Spark at Engine Co. 12
Washington Post restaurant critic Tom Sietsema visits Bloomingdale’s reimagined Old Engine 12 restaurant, which was taken over by events expert Jenna Mack at the start of the year. There he discovers “rib-sticking Caribbean delights” inspired by chef Peter Prime’s native Trinidad. While it’s a “crazy-loud” space, it’s also an “enormously satisfying” addition to the neighborhood — and a “rare taste” of the Caribbean in the District. Hits he notes include Prime’s thyme-flavored beef patties swaddled in puff pastry; “fantastic” scored red snapper; glossy chicken; and “juicy” jerk wings with accompanying mango mustard to slow its burn. A “fun” ending that snaps and crackles is the Urban Legend: banana fritters with Pop Rocks candy and Coke-and-rum syrup. One of his only gripes is about the brown paper boats used to serve Prime’s food, which “deserves better packaging.”
DC Magazine food writer Nevin Martell heads to restaurateur Rose Previte’s new “playground of exotic tastes” and sets the scene upon entering the hotspot hidden down an alleyway: Afro fusion, jazz and Middle Eastern melodies are complemented by a rush of heat from the open, oak-powered stone hearth “that commands center stage.” He notes the “vibrant eclecticism” in its decor done by restaurateur Rose Previte, with glass globe fixtures, honeycomb wooden paneling, and a living wall. The menu, a tribute to Previte’s Lebanese heritage, as well as Caucasian, North African and Middle Eastern cuisines, is designed to be shared and mixed, and he suggests starting with spreads. Dip the “light and sturdy” just-baked flatbread that keeps coming with Syrian muhammara (“rich” with walnuts and “darkly sweet” thanks to a dose of pomegranate molasses) and “tangy” Lebanese labneh that “gets a lift” from mint.

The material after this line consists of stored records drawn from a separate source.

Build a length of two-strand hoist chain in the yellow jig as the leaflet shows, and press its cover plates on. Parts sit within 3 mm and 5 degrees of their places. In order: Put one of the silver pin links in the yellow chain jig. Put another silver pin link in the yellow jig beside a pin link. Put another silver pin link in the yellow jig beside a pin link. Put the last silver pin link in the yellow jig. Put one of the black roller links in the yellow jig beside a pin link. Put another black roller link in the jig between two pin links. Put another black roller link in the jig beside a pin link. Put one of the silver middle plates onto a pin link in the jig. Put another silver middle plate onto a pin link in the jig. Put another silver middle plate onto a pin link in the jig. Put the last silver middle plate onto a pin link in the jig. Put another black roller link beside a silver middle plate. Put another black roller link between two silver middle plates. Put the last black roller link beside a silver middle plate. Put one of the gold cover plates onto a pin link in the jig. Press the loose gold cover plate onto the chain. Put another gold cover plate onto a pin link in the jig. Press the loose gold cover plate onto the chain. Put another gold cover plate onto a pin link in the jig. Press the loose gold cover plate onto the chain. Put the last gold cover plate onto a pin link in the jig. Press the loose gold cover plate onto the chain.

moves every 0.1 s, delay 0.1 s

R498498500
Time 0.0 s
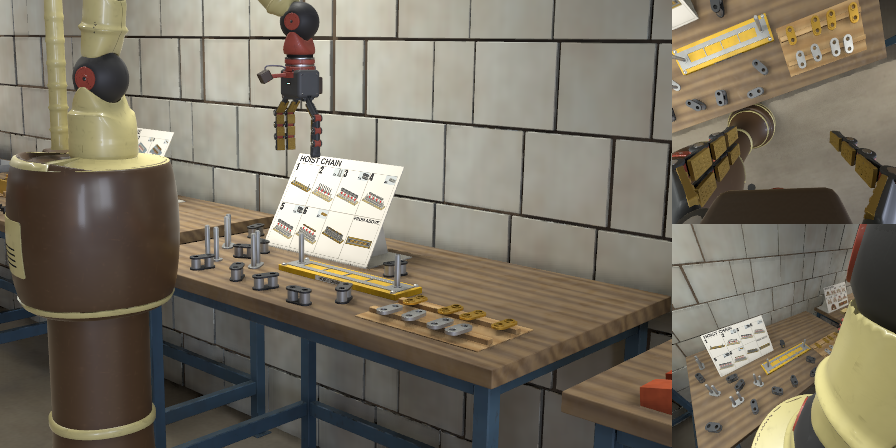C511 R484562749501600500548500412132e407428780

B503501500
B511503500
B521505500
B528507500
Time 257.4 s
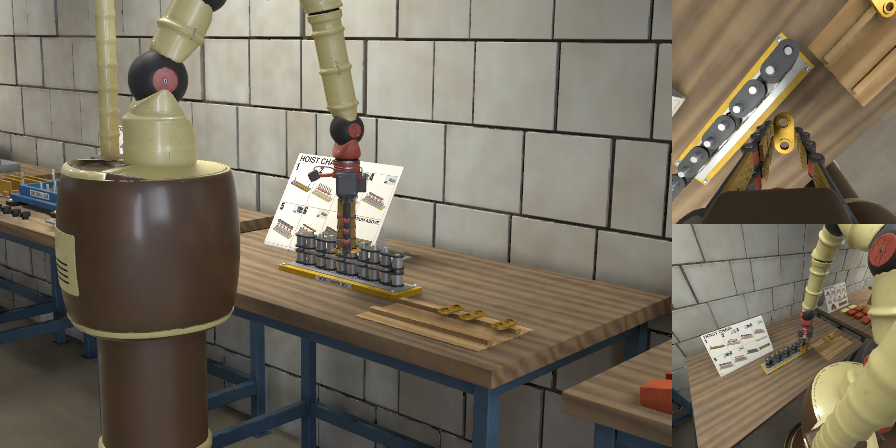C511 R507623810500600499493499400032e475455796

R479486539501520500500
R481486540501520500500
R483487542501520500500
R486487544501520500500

Order at least one kebab, he instructs, or one of the seafood specialties, like head-on sardines covered in herbaceous chermoula sauce that “offsets the intense brininess.” The spatchcock chicken, one of the large-scale meat dishes, is brined in turmeric to “add a golden glow to the crispy skin.” He recommends asking for all seven condiments available, like whipped garlic toum, at the beginning in order to add extra flavors throughout the meal.

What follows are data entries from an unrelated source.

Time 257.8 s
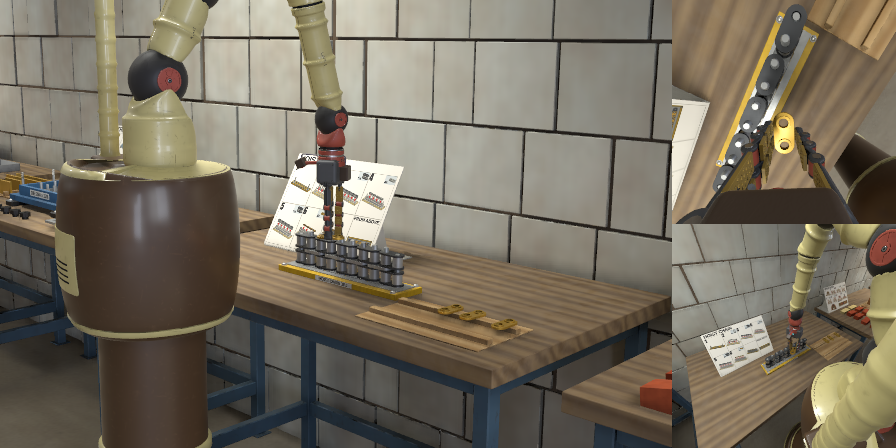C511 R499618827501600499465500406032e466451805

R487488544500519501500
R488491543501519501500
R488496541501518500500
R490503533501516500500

Sietsema also visits the longstanding country-French inn in Chevy Chase, Maryland, and decides it’s an attention grabber more than ever. The decibel levels for easy conversation are outstanding in the dining room, he notes, and other ambiance compliments include its lace curtains, a fieldstone hearth, and a present piano player — a long-standing fixture who fields requests. The best seats in the house are two perches for two on the balcony overlooking the main dining room. For food, seafood is a must (he likes the “butter-kissed” trout amandine), but he’s not into most of the meat selections. Go-to dishes include onion soup, coquille St. Jacques, chateaubriand for two, oysters fricassee, and rich lobster bisque. Warm crusty bread acts as a great mop for many dishes, he adds. Creme brulee is “easy to finish” — sweet, soft, served with an almond tuile.
Ethnic Dining Guide author Tyler Cowen visits the Tysons Corner food hall five times and concludes he’s surprised by “how fun” the set-up is (though its branches of Arroz, Requin, Graffiato, Yona, and Pepina Cantina in general don’t compare to their home bases). He suggests hitting two or three of them and ordering small dishes along the way and ending with chocolate ice cream. There are nice spaces to sit and chat, he notes, and the layout vaguely reminds him of Singapore. While he enjoys pretty much everything he’s sampled, the pastas in Graffiato have been among his favorite. The catch: It’s not that cheap, he says.
Northern Virginia Magazine dining editor and restaurant critic Stefanie Gans heads to Tysons Corner’s new-ish steakhouse, calling it “unremarkable” against the crowded backdrop of the area’s existing power spots. “It’s not a foodie destination. It seems to exist to serve the moneyed of McLean,” she writes. American Prime is home of the private club, IX (pronounced “nine”), which entails a fob and initiation fee, with dishes designed for regulars and high-roller spirits like Hennessy Richard (a half-ounce costing about $250). She describes the main dining room as a “rather bare and unadorned space” with sharp-edged wooden booths and white tablecloths. After trying overly salty duck prosciutto, she suggests skipping the charcuterie, and the 21-day, dry-aged New York strip is a “joyless” steak. The star of the menu is the prime rib, she says.